Les tensions croissantes en Iran et ses frappes sur les pays du Golfe
Le géopolitologue Thierry Garcin a analysé les récents développements en Iran, où le nouveau guide suprême Mojtaba Khamenei semble renforcer la politique agressive de Téhéran, poursuivant les bombardements contre ses voisins malgré les déclarations officielles, rapporte TopTribune.
Les inquiétudes grandissent quant à la stratégie du régime iranien, notamment après la confirmation de la nomination de Khamenei. Alors que des doutes subsistent quant à sa santé physique, le régime continue de lancer des frappes sur des sites pétroliers en Arabie Saoudite et aux Émirats arabes unis. Ce dernier pays a récemment diffusé des images montrant la destruction de drones ciblant ses installations pétrolières.
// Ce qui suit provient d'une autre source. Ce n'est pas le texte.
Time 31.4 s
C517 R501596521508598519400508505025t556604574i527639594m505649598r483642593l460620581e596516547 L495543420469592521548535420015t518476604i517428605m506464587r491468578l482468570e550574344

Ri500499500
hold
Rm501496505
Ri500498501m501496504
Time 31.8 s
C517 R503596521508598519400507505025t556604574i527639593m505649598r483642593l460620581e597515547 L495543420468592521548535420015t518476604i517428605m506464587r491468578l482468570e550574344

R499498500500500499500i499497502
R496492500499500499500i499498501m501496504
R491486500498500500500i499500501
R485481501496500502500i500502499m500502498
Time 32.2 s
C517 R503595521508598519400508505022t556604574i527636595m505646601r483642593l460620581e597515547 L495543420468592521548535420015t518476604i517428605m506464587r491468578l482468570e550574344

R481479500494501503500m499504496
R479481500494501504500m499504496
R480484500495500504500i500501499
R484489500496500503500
Dans une interview, Garcin a déclaré que ces attaques semblent viser à affaiblir la présence américaine dans la région. « Il est difficile de prévoir quelles seront les réserves en munitions de l’Iran dans les mois à venir, mais l’objectif du régime demeure de prolonger le conflit », a-t-il expliqué.
Le président iranien a bien annoncé des excuses concernant les frappes récentes, mais a été en partie contredit par les radicaux au sein du régime, illustrant les divisions internes en Iran. Cette dynamique montre que malgré l’apparente unité, le régime est traversé par des tensions significatives.
Quant aux repercussions éventuelles pour les pays du Golfe, Garcin a souligné que l’Arabie Saoudite et les Émirats doivent désormais se demander jusqu’où leur sécurité est garantie par les États-Unis. Le Qatar a récemment évoqué la possibilité de « légitime défense », s’inscrivant dans le cadre du droit international.
Enfin, Garcin a souligné la fragmentation croissante des alliances dans la région, où seul l’Iran, malgré ses défis, semble maintenir une ligne forte. « Cette fragmentation profite pour l’instant à la Russie, qui, bien que éprouvée sur le plan diplomatique, pourrait encore tirer parti de la situation », a-t-il conclu.